By Mike Miliard for Healthcare IT News
In his opening keynote Tuesday at the HIMSS Machine Learning & AI for Healthcare Digital Summit, Mayo Clinic CIO Cris Ross enumerated some of the many ways artificial intelligence has been crucial to our evolving understanding of COVID-19.
Way back in March, for instance, researchers were already using an AI algorithm – trained on data from the 2003 SARS outbreak – for “a recurrent neural network to predict numbers of new infections over time,” he said. “Even from the beginning of COVID-19, artificial intelligence is one of the tools that scientists have been using to try and respond to this urgent situation.”

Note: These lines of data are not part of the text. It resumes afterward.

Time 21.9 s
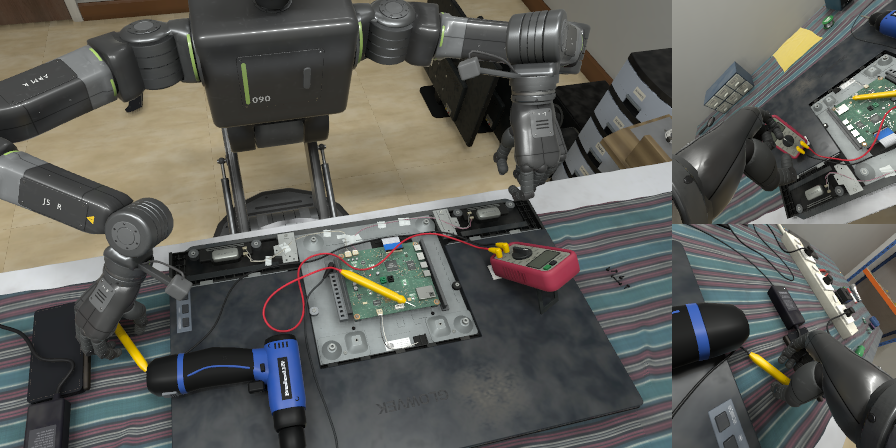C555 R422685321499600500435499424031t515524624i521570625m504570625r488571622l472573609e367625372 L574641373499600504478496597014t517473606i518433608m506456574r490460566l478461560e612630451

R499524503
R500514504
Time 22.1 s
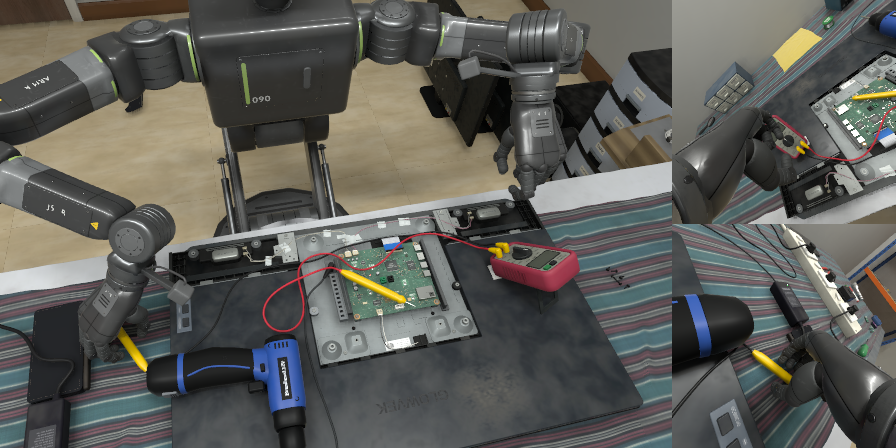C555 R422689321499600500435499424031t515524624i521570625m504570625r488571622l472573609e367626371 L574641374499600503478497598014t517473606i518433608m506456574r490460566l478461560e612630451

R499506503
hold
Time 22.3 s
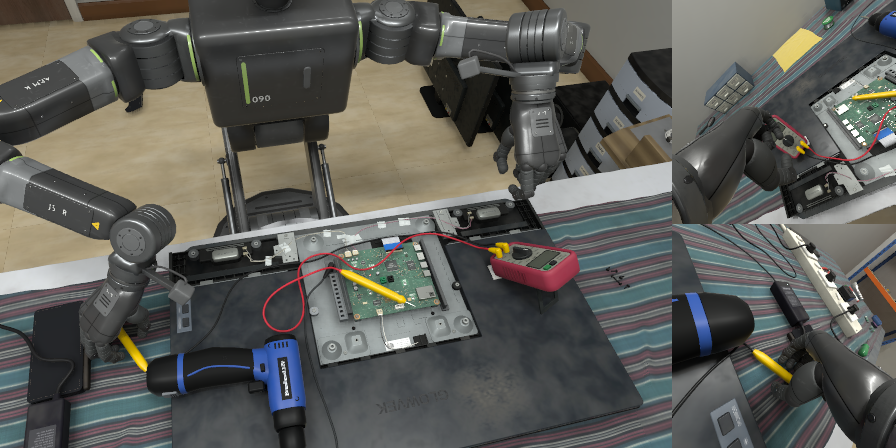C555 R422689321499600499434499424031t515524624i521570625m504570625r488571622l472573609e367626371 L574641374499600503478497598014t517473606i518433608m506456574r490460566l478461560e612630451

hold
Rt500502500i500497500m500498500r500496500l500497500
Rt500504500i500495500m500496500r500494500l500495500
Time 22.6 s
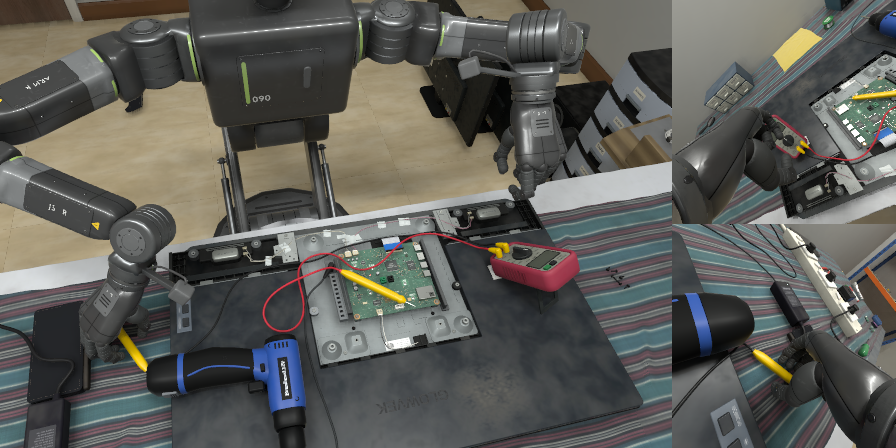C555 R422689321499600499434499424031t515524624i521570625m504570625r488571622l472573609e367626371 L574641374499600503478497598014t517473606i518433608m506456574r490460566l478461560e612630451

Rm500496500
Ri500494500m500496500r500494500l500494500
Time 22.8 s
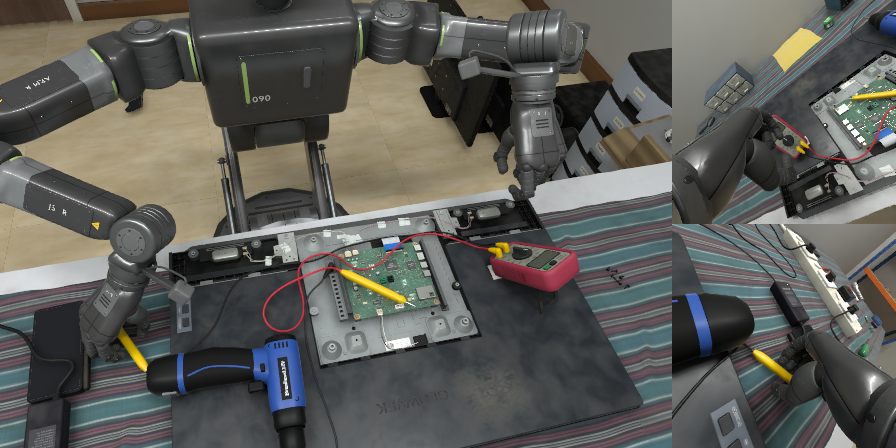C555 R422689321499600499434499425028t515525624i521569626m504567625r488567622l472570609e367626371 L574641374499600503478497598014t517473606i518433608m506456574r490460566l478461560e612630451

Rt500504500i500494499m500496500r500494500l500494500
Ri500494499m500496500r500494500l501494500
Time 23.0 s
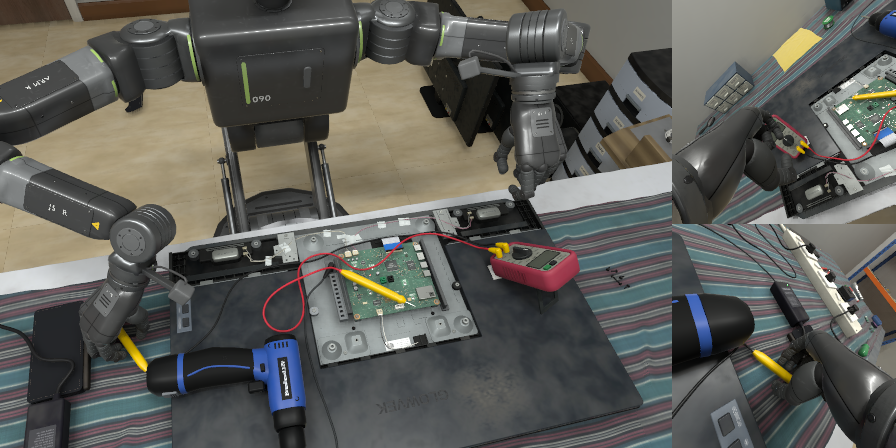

And just this past month, Boston-based nference – whose clinical-analytics platform is used by Mayo Clinic – sifted through genetic data from 10,967 samples of novel coronavirus. Along the way, researchers discovered “a snippet of DNA code – a particular one that was distinct from predecessor coronaviruses,” said Ross. “The effect of that sequence was it mimics a protein that helps the human body regulate salt and fluid balances.
“That wasn’t something that they went looking for,” he said. “They simply discovered it in a large dataset. It’s since been replicated and used to support other research to discover how genetic mutations and other factors are present in COVID-19 that help, both with the diagnosis of the disease, but also its treatment.”
Many other now commonly understood characteristics of the novel coronavirus – the loss of smell it can cause, its effects on blood coagulation – were discovered using AI.
Around the world, algorithms are being put to work to “find powerful things that help us diagnose, manage and treat this disease, to watch its spread, to understand where it’s coming next, to understand the characteristics around the disease and to develop new therapies,” said Ross. “It’s certainly being used in things like vaccine development.”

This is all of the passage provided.